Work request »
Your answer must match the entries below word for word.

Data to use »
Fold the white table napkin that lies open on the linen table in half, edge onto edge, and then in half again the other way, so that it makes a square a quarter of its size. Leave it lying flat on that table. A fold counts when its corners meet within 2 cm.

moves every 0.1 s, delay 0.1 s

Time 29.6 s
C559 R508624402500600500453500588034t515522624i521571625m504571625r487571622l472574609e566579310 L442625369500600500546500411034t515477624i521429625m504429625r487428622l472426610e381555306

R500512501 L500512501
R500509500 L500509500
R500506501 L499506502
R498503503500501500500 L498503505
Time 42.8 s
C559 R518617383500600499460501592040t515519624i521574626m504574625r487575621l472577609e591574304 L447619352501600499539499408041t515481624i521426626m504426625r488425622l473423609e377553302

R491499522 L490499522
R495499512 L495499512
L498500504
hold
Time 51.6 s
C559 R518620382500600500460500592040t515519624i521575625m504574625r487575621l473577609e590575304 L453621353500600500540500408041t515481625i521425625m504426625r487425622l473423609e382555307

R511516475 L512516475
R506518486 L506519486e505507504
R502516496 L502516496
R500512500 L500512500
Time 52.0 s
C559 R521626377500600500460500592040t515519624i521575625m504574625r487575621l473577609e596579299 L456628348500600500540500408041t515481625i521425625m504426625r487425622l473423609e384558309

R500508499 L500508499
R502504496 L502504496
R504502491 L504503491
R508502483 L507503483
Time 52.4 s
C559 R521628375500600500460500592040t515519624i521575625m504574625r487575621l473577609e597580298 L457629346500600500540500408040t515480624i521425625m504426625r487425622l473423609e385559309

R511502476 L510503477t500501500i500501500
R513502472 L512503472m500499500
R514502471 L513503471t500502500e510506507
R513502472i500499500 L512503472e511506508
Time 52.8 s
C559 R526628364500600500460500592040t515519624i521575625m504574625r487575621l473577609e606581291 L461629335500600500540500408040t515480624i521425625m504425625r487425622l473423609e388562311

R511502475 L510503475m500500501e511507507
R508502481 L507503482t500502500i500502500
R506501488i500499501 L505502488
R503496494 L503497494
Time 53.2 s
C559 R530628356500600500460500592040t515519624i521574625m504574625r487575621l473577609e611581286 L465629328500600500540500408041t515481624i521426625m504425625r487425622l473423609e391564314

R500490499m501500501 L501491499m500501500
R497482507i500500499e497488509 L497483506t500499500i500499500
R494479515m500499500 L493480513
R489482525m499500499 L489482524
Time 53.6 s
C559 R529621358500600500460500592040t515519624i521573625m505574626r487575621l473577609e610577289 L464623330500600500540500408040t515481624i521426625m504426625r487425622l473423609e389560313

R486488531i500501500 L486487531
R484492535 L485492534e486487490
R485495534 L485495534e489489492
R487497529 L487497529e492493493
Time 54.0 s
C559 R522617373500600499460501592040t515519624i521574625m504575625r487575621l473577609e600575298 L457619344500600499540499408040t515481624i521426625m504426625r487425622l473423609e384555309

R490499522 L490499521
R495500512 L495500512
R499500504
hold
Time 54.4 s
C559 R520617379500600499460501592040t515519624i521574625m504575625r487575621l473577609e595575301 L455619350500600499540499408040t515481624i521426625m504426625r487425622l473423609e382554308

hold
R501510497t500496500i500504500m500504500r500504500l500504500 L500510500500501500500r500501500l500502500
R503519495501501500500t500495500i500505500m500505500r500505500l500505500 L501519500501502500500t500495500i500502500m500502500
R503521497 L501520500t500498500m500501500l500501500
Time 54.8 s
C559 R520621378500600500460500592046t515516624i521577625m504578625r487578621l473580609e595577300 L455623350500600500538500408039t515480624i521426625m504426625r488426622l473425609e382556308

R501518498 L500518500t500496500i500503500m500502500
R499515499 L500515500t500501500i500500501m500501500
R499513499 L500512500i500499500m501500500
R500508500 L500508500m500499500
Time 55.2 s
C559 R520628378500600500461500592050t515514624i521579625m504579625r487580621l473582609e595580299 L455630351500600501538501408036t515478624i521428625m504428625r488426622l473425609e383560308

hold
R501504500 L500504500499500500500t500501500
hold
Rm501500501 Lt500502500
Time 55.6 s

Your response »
Fold the white table napkin that lies open on the linen table in half, edge onto edge, and then in half again the other way, so that it makes a square a quarter of its size. Leave it lying flat on that table. A fold counts when its corners meet within 2 cm.

moves every 0.1 s, delay 0.1 s

Time 29.6 s
C559 R508624402500600500453500588034t515522624i521571625m504571625r487571622l472574609e566579310 L442625369500600500546500411034t515477624i521429625m504429625r487428622l472426610e381555306

R500512501 L500512501
R500509500 L500509500
R500506501 L499506502
R498503503500501500500 L498503505
Time 42.8 s
C559 R518617383500600499460501592040t515519624i521574626m504574625r487575621l472577609e591574304 L447619352501600499539499408041t515481624i521426626m504426625r488425622l473423609e377553302

R491499522 L490499522
R495499512 L495499512
L498500504
hold
Time 51.6 s
C559 R518620382500600500460500592040t515519624i521575625m504574625r487575621l473577609e590575304 L453621353500600500540500408041t515481625i521425625m504426625r487425622l473423609e382555307

R511516475 L512516475
R506518486 L506519486e505507504
R502516496 L502516496
R500512500 L500512500
Time 52.0 s
C559 R521626377500600500460500592040t515519624i521575625m504574625r487575621l473577609e596579299 L456628348500600500540500408041t515481625i521425625m504426625r487425622l473423609e384558309

R500508499 L500508499
R502504496 L502504496
R504502491 L504503491
R508502483 L507503483
Time 52.4 s
C559 R521628375500600500460500592040t515519624i521575625m504574625r487575621l473577609e597580298 L457629346500600500540500408040t515480624i521425625m504426625r487425622l473423609e385559309

R511502476 L510503477t500501500i500501500
R513502472 L512503472m500499500
R514502471 L513503471t500502500e510506507
R513502472i500499500 L512503472e511506508
Time 52.8 s
C559 R526628364500600500460500592040t515519624i521575625m504574625r487575621l473577609e606581291 L461629335500600500540500408040t515480624i521425625m504425625r487425622l473423609e388562311

R511502475 L510503475m500500501e511507507
R508502481 L507503482t500502500i500502500
R506501488i500499501 L505502488
R503496494 L503497494
Time 53.2 s
C559 R530628356500600500460500592040t515519624i521574625m504574625r487575621l473577609e611581286 L465629328500600500540500408041t515481624i521426625m504425625r487425622l473423609e391564314

R500490499m501500501 L501491499m500501500
R497482507i500500499e497488509 L497483506t500499500i500499500
R494479515m500499500 L493480513
R489482525m499500499 L489482524
Time 53.6 s
C559 R529621358500600500460500592040t515519624i521573625m505574626r487575621l473577609e610577289 L464623330500600500540500408040t515481624i521426625m504426625r487425622l473423609e389560313

R486488531i500501500 L486487531
R484492535 L485492534e486487490
R485495534 L485495534e489489492
R487497529 L487497529e492493493
Time 54.0 s
C559 R522617373500600499460501592040t515519624i521574625m504575625r487575621l473577609e600575298 L457619344500600499540499408040t515481624i521426625m504426625r487425622l473423609e384555309

R490499522 L490499521
R495500512 L495500512
R499500504
hold
Time 54.4 s
C559 R520617379500600499460501592040t515519624i521574625m504575625r487575621l473577609e595575301 L455619350500600499540499408040t515481624i521426625m504426625r487425622l473423609e382554308

hold
R501510497t500496500i500504500m500504500r500504500l500504500 L500510500500501500500r500501500l500502500
R503519495501501500500t500495500i500505500m500505500r500505500l500505500 L501519500501502500500t500495500i500502500m500502500
R503521497 L501520500t500498500m500501500l500501500
Time 54.8 s
C559 R520621378500600500460500592046t515516624i521577625m504578625r487578621l473580609e595577300 L455623350500600500538500408039t515480624i521426625m504426625r488426622l473425609e382556308

R501518498 L500518500t500496500i500503500m500502500
R499515499 L500515500t500501500i500500501m500501500
R499513499 L500512500i500499500m501500500
R500508500 L500508500m500499500
Time 55.2 s
C559 R520628378500600500461500592050t515514624i521579625m504579625r487580621l473582609e595580299 L455630351500600501538501408036t515478624i521428625m504428625r488426622l473425609e383560308

hold
R501504500 L500504500499500500500t500501500
hold
Rm501500501 Lt500502500
Time 55.6 s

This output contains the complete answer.